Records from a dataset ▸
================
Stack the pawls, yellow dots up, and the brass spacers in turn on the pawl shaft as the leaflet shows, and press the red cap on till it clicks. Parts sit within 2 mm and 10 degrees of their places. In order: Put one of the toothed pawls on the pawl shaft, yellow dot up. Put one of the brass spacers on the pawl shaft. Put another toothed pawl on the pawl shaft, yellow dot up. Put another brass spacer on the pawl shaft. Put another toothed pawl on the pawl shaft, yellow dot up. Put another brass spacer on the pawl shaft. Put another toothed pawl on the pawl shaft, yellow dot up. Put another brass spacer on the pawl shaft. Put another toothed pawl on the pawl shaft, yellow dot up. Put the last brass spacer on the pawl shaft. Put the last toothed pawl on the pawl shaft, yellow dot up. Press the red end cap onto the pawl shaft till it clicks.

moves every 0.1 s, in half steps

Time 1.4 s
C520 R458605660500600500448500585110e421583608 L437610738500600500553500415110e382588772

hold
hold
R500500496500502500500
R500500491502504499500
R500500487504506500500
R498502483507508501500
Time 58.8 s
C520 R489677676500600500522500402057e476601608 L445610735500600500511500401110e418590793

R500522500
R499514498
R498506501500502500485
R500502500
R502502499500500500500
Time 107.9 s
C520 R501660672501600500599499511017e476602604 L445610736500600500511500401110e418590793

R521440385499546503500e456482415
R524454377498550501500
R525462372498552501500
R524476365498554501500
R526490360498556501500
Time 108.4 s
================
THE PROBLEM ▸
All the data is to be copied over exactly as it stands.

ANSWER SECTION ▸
Stack the pawls, yellow dots up, and the brass spacers in turn on the pawl shaft as the leaflet shows, and press the red cap on till it clicks. Parts sit within 2 mm and 10 degrees of their places. In order: Put one of the toothed pawls on the pawl shaft, yellow dot up. Put one of the brass spacers on the pawl shaft. Put another toothed pawl on the pawl shaft, yellow dot up. Put another brass spacer on the pawl shaft. Put another toothed pawl on the pawl shaft, yellow dot up. Put another brass spacer on the pawl shaft. Put another toothed pawl on the pawl shaft, yellow dot up. Put another brass spacer on the pawl shaft. Put another toothed pawl on the pawl shaft, yellow dot up. Put the last brass spacer on the pawl shaft. Put the last toothed pawl on the pawl shaft, yellow dot up. Press the red end cap onto the pawl shaft till it clicks.

moves every 0.1 s, in half steps

Time 1.4 s
C520 R458605660500600500448500585110e421583608 L437610738500600500553500415110e382588772

hold
hold
R500500496500502500500
R500500491502504499500
R500500487504506500500
R498502483507508501500
Time 58.8 s
C520 R489677676500600500522500402057e476601608 L445610735500600500511500401110e418590793

R500522500
R499514498
R498506501500502500485
R500502500
R502502499500500500500
Time 107.9 s
C520 R501660672501600500599499511017e476602604 L445610736500600500511500401110e418590793

R521440385499546503500e456482415
R524454377498550501500
R525462372498552501500
R524476365498554501500
R526490360498556501500
Time 108.4 s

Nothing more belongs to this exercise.